This report by Pöyry Management Consulting is the latest in an on-going series that draws on expertise from Pöyry’s global offices to update readers on opportunities and challenges facing tissue producers today. These reports by Pöyry experts will appear in Over the Wire Tissue Edition on a bi-monthly basis.
The cost of fiber is a key value driver for both recycled and virgin producers of tissue. At current price levels for both virgin and recycled fiber, tissue profitability margins are being squeezed. As virgin pulp prices begin to fall from peak levels, the cost differential between virgin and recycled tissue producers may narrow. In this From the Experts report, Pöyry analyzes the current pricing environment and estimates how much sorted office paper (SOP) prices need to increase by for recycled tissue producers to approach the cost of manufacturing for virgin producers. Finally, Pöyry takes a look at the impact of declining uncoated free sheet demand on sorted office paper prices.
Historical SOP Prices
After falling rapidly at the end of 2008, sorted office paper prices have since dramatically recovered to levels that are higher than they were before the economic recession.
Figure 2. Historical SOP Prices Source: Official Board Markets, Pöyry Analysis
Historically, there has been a strong correlation between prices of SOP and market virgin hardwood pulp. However, as virgin pulp prices have begun to fall from peak levels and SOP prices remain high, there may be a decoupling effect. As the gap between virgin and recycled fiber costs narrows, manufacturing costs may drive a shift in fiber furnish in favor of virgin pulp.
Manufacturing Cost Perspectives: Recycled vs. Virgin
At current price levels, North American virgin tissue producers’ costs are estimated to be almost $300/short ton higher than for recycled tissue producers (on a weighted-average basis). Despite myriad manufacturing process differences between the two, the cost of fiber accounts for more than 90% of this differential. As such, changes in furnish cost and wastepaper quality will be the main drivers in closing the gap between the two. Given current trends for virgin pulp and SOP prices, the gap between virgin- and recycled-tissue manufacturing costs will likely narrow in coming years.

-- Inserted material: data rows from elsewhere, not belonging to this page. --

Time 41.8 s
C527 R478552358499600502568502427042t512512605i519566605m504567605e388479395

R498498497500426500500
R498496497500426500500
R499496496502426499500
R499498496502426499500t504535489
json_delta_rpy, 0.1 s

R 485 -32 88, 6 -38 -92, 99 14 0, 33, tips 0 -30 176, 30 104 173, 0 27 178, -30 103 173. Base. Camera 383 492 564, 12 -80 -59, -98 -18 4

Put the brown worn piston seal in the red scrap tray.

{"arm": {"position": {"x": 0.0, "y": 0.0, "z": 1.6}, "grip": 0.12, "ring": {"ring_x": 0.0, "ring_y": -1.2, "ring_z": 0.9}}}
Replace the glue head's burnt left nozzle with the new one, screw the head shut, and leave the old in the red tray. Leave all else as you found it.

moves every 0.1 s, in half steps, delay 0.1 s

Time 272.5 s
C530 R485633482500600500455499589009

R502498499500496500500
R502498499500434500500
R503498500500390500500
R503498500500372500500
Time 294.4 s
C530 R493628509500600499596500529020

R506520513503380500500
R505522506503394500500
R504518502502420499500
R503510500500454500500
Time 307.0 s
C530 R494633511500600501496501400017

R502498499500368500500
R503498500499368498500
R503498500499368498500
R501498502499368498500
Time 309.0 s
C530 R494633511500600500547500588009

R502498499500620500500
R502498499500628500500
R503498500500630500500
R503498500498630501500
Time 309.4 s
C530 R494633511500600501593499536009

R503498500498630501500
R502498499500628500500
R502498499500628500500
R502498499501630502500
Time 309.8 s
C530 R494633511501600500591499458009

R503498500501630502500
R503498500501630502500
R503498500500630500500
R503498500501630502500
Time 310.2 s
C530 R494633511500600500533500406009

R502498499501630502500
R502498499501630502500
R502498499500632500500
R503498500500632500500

Figure 2. Weighted-Average Manufacturing Costs for AFH Bath Tissue
For example, Mill A produces virgin and recycled bath tissue on a crescent-former tissue machine. Equipped with a deink plant, their pulper-to-reel yield is approximately 65%. At current fiber price levels, the cost of producing tissue at Mill A is 50% higher for virgin tissue than for recycled tissue. But what might the cost differential look like in 2015?
If all input costs are held constant with the exception of the cost for SOP, an average increase of 18%/yr would be sufficient to push the manufacturing cost of recycled tissue above that of virgin tissue. Given that SOP prices have increased at an average rate of 20%/yr over the last five years, this scenario is not inconceivable.